Al momento, Ann se vio sola entre la polvareda que habían levantado los animales al partir. Intentó orientarse, pero la fue imposible entre los árboles, así que salió al claro y buscó el torreón.
«Allí está, y no muy lejos», pensó aliviada, y se puso a andar mientras rezaba en voz baja implorando a Dios que no se topase con otro animal salvaje.
Un rato después, Ann llegaba a las cuadras del torreón con el vestido enganchado por los matorrales de espinas y manchada de barro hasta los tobillos. Con un poco de heno se limpió el bajo del vestido y lo sacudió para quitarle la tierra. Se arregló el peinado y se dirigió hacia la carpa. Desde lejos vio que lord Dasser, Morgan, el conde de Avon y otro hombre al que no conocía estaban hablando sentados alrededor de una mesa. El hombre, vestido completamente de negro, se retorcía el poblado bigote mientras escuchaba atentamente al conde.
—Perdón, mi señor —dijo Ann, agachando la cabeza.
—¡Ann! —exclamó lord Dasser—. ¿Qué ha ocurrido? ¿Y mi esposa?
—La señora está bien. Nos atacó un jabalí y mi caballo huyó. Lady Dasser ha seguido con la caza en compañía de los demás invitados.
—Ah, bien, bien —dijo lord Dasser sin hacerle más caso—. Sírvenos un poco más de licor.
—Como ordene —contestó Ann.
La muchacha seleccionó de la camarera una botella de licor de avellanas que habían recibido de Italia y sirvió un poco a lord Dasser, quien tras tomar un sorbo aprobó la elección.

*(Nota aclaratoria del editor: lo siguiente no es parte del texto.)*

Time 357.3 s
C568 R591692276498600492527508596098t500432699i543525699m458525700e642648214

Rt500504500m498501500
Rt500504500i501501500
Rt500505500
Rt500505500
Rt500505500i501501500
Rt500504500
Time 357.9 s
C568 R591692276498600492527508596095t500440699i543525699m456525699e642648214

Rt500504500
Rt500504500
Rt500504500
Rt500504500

Mientras llenaba el resto de copas, Ann pudo ver un plano que tenían extendido sobre la mesa, pero no pudo identificar de dónde se trataba. Sus conocimientos de geografía eran muy básicos.

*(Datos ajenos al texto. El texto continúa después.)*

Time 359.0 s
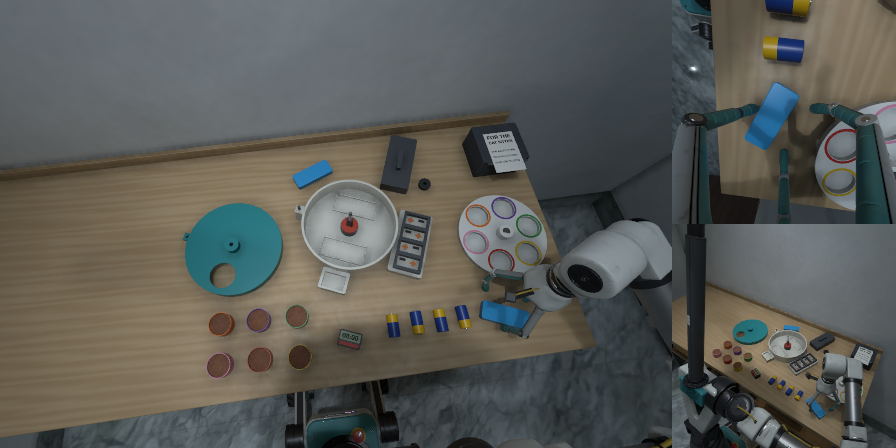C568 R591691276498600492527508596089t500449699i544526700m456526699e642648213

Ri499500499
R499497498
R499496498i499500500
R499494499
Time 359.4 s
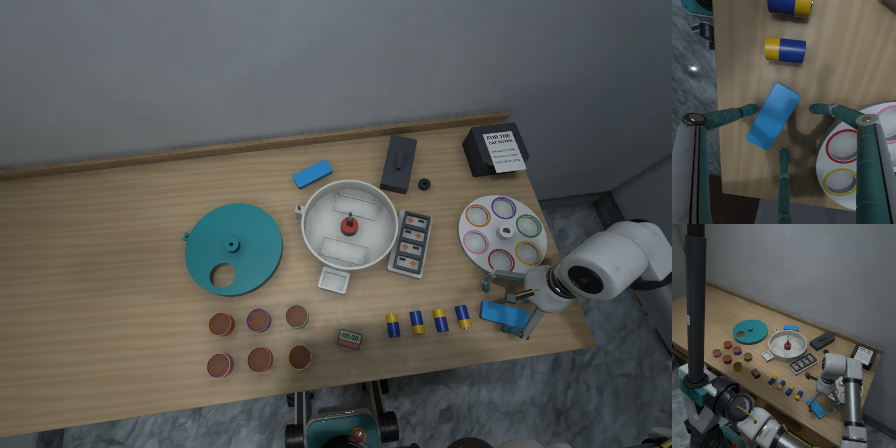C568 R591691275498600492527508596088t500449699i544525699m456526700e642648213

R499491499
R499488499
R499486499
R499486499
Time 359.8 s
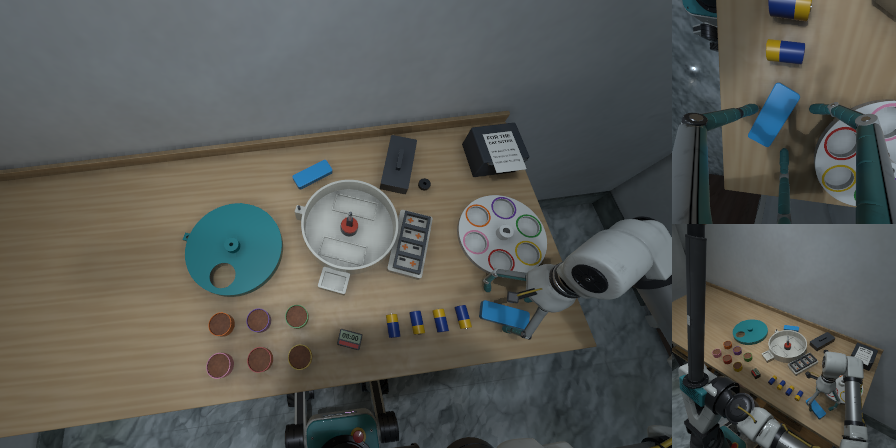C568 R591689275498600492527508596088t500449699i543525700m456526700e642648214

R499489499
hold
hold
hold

—Bien, sigamos —dijo lord Dasser.
—Sí, hoy mismo debemos cerrar este asunto —dijo el hombre de negro.
—¿Cuándo parte usted hacia el Caribe? —le preguntó el conde de Avon.
—Esta noche mismo y sin demora.
—¡Si llegó usted ayer! —exclamó el conde.
—Cierto, pero debo estar de nuevo en mi puesto antes de que se me acabe el permiso —explicó el hombre de negro—. He hecho este largo viaje sólo para esto, pero con la suma que me han ofrecido merece la pena.
—Uno de mis barcos bajo bandera portuguesa le llevará hasta La Habana —dijo lord Dasser al conde.
—Entiendo —asintió éste—. Si no corriese tanta prisa, tal vez podría navegar de vuelta con Morgan.
El hombre de negro miró al corsario y no pudo disimular el desprecio en su mirada. Al fin y al cabo ese hombre era un despreciable pirata y él…
—Una pena, sí —dijo irónicamente Morgan.
—Pues no nos entretengamos —concluyó tajantemente lord Dasser.
Ann se volvió a acercar para rellenar las copas.
—No sé si… —dijo Morgan mientras miraba de reojo a la muchacha con gesto desconfiado.
—No tiene por qué preocuparos —explicó lord Dasser—. Sólo es una sirvienta que lleva toda la vida en nuestra casa.
—Ya… —dijo Morgan sin terminar de gustarle la presencia de Ann.
—Si lo desean —dijo el hombre de negro—, podemos hablar en mi idioma y así no habrá problema alguno.
Ann, que estaba oyendo la conversación mientras colocaba de nuevo la botella de licor, temió perder de nuevo la oportunidad.
Lord Dasser miró a Morgan asintiendo y éste hizo un gesto de conformidad.
—Yo algo entiendo —dijo el conde de Avon—, y si no, tú me traduces, William.
—Entonces todos de acuerdo —dijo el hombre en un perfecto castellano.
Y Ann sonrió leve e imperceptiblemente mientras se situaba detrás de lord Dasser a tan sólo dos metros de distancia, como era su obligación.